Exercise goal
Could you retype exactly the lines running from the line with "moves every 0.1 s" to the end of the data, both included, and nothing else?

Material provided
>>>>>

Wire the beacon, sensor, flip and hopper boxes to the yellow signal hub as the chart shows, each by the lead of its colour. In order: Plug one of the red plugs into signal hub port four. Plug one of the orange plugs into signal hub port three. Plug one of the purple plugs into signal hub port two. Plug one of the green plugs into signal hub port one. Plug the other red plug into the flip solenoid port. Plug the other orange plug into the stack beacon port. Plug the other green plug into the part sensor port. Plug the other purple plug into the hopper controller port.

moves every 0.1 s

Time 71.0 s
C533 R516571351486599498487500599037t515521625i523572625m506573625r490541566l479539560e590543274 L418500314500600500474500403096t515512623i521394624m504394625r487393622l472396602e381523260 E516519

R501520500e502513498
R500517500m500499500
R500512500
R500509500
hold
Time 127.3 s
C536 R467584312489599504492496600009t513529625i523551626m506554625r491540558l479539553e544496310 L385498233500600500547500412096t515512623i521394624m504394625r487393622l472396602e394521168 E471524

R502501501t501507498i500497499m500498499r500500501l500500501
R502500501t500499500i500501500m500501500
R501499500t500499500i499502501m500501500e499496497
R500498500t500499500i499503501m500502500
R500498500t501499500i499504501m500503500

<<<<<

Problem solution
moves every 0.1 s

Time 71.0 s
C533 R516571351486599498487500599037t515521625i523572625m506573625r490541566l479539560e590543274 L418500314500600500474500403096t515512623i521394624m504394625r487393622l472396602e381523260 E516519

R501520500e502513498
R500517500m500499500
R500512500
R500509500
hold
Time 127.3 s
C536 R467584312489599504492496600009t513529625i523551626m506554625r491540558l479539553e544496310 L385498233500600500547500412096t515512623i521394624m504394625r487393622l472396602e394521168 E471524

R502501501t501507498i500497499m500498499r500500501l500500501
R502500501t500499500i500501500m500501500
R501499500t500499500i499502501m500501500e499496497
R500498500t500499500i499503501m500502500
R500498500t501499500i499504501m500503500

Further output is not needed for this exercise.